Thursday, 6 October 2011
Dáil Éireann Debate
41. Deputy Dara Murphy asked the Minister for Agriculture, Fisheries and Food if he will provide an update on efforts being made to encourage trade links with new markets for agrifood businesses; and if he will make a statement on the matter. [27715/11]
Minister for Agriculture, Fisheries and Food (Deputy Simon Coveney): The Food Harvest 2020 strategy envisages a significant increase in output and production in the dairy and meat sectors in addition to other areas of food and drinks production, with the ultimate aim of achieving an export target of €12billion in 2020, i.e. an increase from a figure of €8billion in 2008. I and my Department have identified the facilitation of trade and the development of mutual cooperation with key trading partners as a key focus of our work in the coming years to realise this strategy. We are working closely with industry, other government departments and agencies such as Bord Bia and Enterprise Ireland and our embassies to identify new opportunities to grow and develop trade and to consolidate existing markets.
Bord Bia anticipates that exports of Irish food and drink in 2011 will reach a new all time high of €8.9 billion, an increase of more than 12%, or almost €1 billion, on 2010 levels. This follows growth of €700 million in 2010 leaving Ireland’s food exports in 2011 some 25% ahead of 2009 levels. This confirms that the projected targets for Food Harvest 2020 are well on the way to being achieved.

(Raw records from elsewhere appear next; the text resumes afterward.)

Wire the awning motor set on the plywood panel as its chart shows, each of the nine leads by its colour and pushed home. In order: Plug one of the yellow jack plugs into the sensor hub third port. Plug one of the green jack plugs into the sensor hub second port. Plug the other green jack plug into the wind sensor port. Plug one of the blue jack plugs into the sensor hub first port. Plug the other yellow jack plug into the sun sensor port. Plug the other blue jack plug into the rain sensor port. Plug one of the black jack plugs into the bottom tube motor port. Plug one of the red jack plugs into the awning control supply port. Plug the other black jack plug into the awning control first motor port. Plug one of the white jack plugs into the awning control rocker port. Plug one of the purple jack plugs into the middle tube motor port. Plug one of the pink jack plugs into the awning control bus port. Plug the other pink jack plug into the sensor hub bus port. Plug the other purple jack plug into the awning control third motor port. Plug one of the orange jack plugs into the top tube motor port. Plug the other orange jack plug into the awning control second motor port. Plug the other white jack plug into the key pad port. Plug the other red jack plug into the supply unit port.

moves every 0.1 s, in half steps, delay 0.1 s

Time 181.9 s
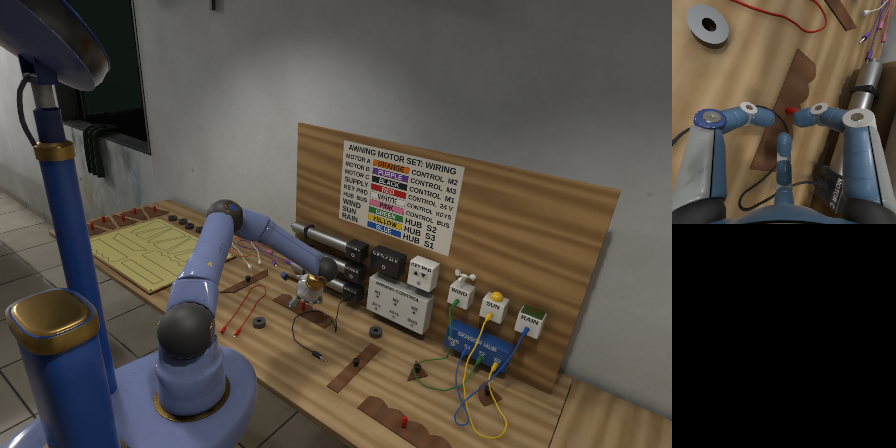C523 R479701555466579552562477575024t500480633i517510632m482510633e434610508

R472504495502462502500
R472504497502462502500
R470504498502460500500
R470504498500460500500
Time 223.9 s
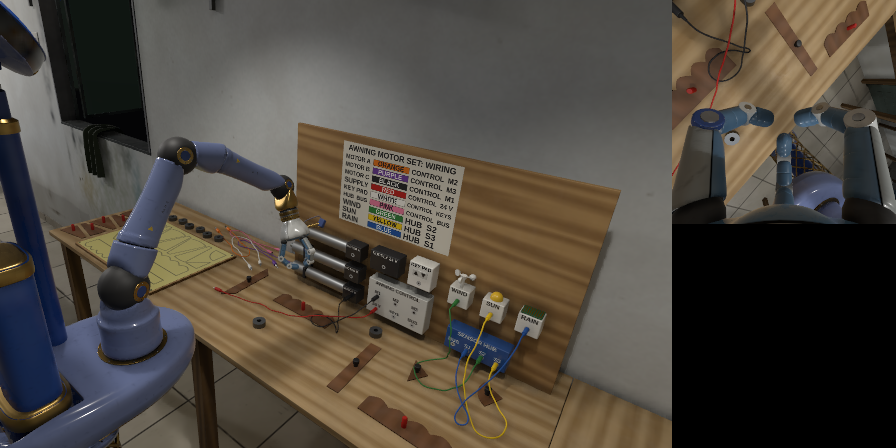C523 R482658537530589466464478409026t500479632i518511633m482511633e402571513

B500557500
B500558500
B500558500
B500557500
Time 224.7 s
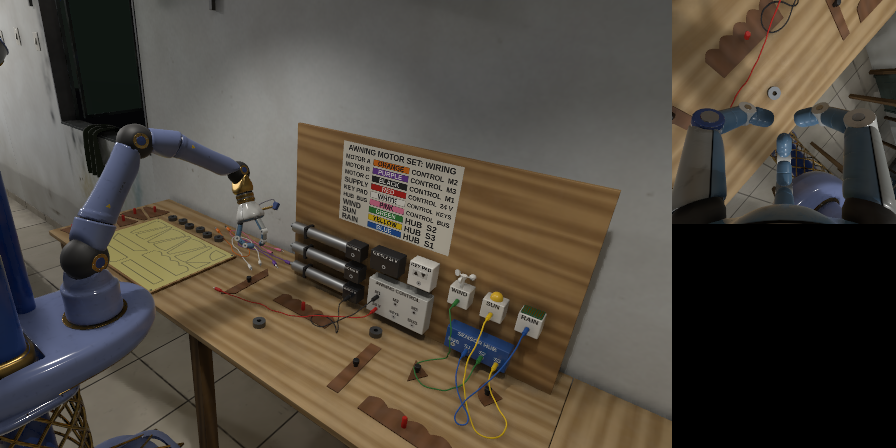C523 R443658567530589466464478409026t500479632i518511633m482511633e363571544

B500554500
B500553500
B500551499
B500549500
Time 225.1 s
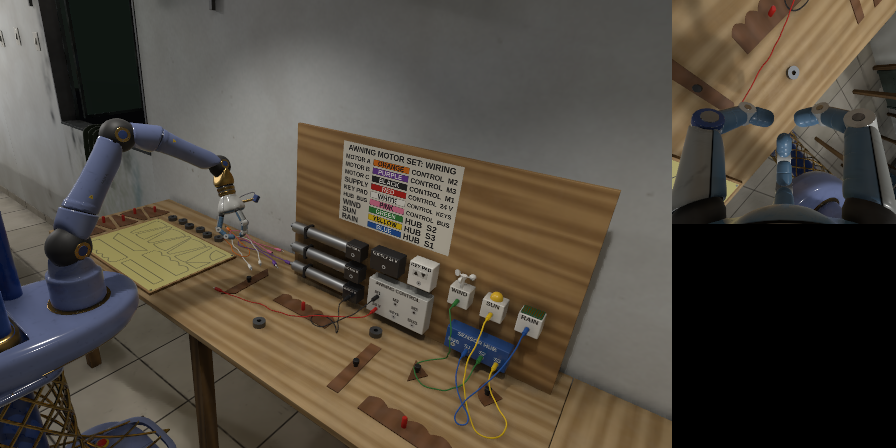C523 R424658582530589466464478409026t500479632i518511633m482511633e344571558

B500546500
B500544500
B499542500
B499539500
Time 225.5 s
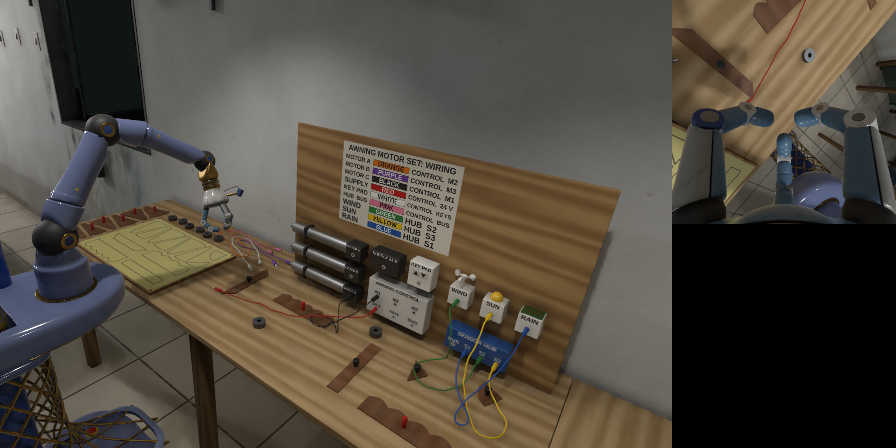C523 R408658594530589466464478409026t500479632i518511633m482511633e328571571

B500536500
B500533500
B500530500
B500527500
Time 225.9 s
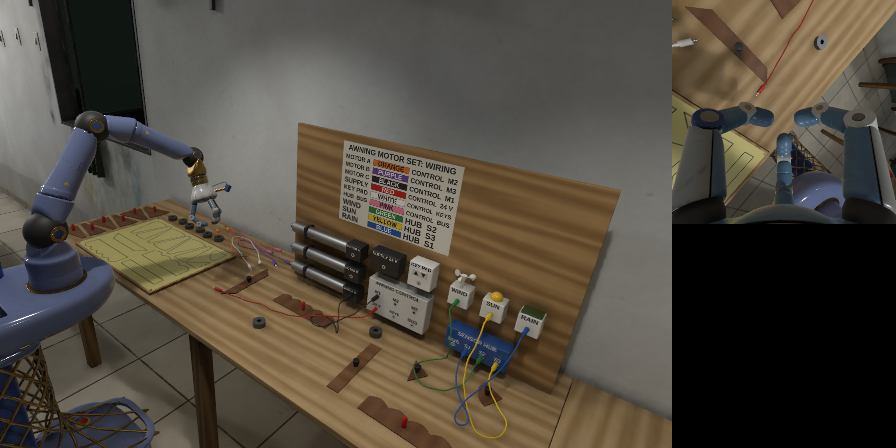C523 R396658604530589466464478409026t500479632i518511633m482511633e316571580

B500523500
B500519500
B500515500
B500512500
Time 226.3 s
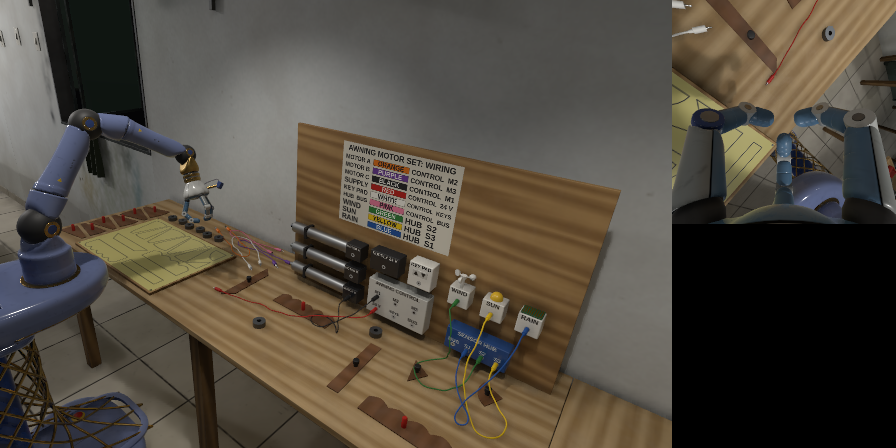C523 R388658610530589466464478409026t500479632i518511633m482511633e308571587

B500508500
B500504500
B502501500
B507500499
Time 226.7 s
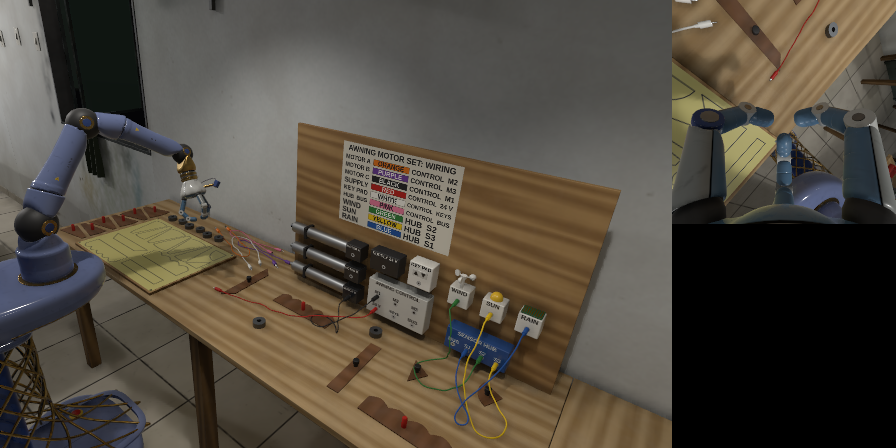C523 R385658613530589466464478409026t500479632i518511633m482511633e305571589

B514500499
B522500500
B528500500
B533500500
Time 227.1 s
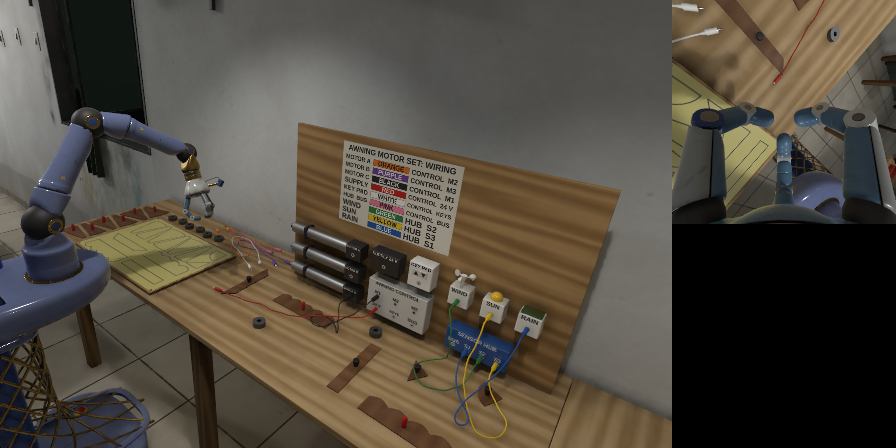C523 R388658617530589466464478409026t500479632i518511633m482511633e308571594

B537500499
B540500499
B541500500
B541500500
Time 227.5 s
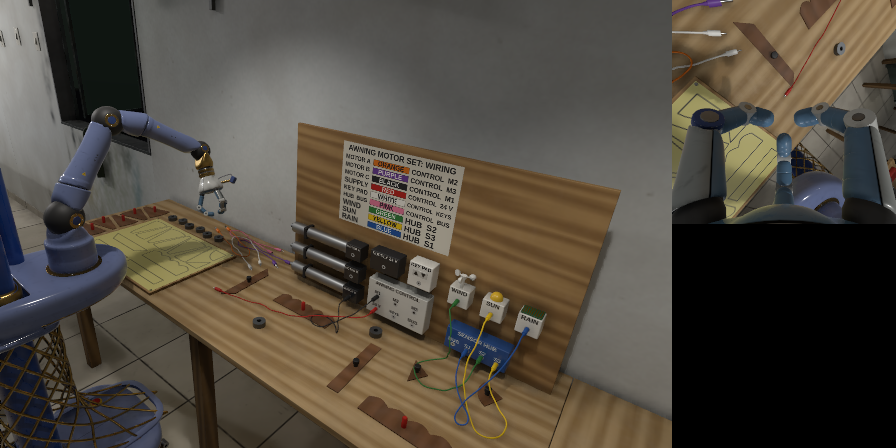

Bord Bia has indicated that all major categories are expected to show growth this year, led by dairy and meat, which combined account for more than 60% of total food and drink exports. Strong global prices are driving export growth, with the FAO food price index 26% ahead of this time last year; however increased volumes of dairy products, pigmeat, whiskey, cider, confectionery, sauces/soups and mushrooms are also boosting revenues. It is estimated that volume growth across these categories will account for up to 30% of the total.
Against this background I am very conscious of the need to consolidate and grow existing markets but also of the valuable opportunities for increasing trade in agriculture products in new and emerging markets.
The Chinese market represents a huge opportunity for exports of food and beverages. Developing close working relationships is very important in progressing trade issues. In that connection, I hosted a visit by the Chinese Vice-Minister for Agriculture earlier this year. The Vice Minister and I signed an action plan on mutual cooperation mechanisms between our two countries in the agrifood and fisheries areas and on furthering trade between our two countries. This will result in Chinese officials working within my Department and the Marine Institute and in undertaking educational courses in Ireland. I hope to visit China shortly to further deepen other areas of cooperation with China which will ultimately help to facilitate trade and exports to China.
I have just returned for a very successful visit to Algeria, which is a key target market for growth in Irish dairy exports. Indeed Africa presents significant opportunities also for food exports. Irish food exports to Algeria have increased from €22m in 2009 to €39m in 2010 with the bulk of these exports comprising dairy exports with a value of €37.6m in 2010. The purpose of the visit was to enhance trade and official relations with Algeria, to build relationships at governmental level and to raise some market access issues. In addition I presided at the official opening of an Irish dairy packing and distribution plant and an Irish Algerian retail outlet.